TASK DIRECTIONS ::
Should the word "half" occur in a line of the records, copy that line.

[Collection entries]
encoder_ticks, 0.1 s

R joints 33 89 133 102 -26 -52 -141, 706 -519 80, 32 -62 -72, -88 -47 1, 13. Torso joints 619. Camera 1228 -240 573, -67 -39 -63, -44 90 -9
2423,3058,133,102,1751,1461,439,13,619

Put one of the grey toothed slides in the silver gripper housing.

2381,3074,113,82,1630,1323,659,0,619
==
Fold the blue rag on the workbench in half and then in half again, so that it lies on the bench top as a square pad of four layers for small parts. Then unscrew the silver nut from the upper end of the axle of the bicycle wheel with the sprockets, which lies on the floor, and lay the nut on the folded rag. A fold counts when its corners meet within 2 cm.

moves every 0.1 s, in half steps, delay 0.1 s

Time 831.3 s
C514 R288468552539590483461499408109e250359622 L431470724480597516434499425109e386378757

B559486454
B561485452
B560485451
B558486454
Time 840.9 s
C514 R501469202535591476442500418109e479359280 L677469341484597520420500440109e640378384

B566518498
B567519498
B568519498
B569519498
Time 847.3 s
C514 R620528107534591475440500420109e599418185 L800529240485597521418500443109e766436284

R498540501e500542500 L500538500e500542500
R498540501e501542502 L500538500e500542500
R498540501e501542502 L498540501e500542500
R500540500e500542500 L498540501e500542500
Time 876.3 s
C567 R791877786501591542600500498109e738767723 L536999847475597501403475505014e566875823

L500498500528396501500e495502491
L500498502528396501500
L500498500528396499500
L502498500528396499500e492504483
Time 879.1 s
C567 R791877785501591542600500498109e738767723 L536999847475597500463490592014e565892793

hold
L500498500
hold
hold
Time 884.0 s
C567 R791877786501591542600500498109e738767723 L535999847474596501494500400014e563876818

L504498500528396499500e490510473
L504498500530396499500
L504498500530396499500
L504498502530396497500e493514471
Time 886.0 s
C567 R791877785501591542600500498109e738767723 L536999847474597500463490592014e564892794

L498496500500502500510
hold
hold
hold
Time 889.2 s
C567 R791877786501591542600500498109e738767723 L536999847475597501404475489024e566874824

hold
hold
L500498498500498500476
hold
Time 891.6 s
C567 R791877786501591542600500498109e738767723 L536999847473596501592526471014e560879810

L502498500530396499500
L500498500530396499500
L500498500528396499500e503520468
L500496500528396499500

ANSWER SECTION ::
Fold the blue rag on the workbench in half and then in half again, so that it lies on the bench top as a square pad of four layers for small parts. Then unscrew the silver nut from the upper end of the axle of the bicycle wheel with the sprockets, which lies on the floor, and lay the nut on the folded rag. A fold counts when its corners meet within 2 cm.
moves every 0.1 s, in half steps, delay 0.1 s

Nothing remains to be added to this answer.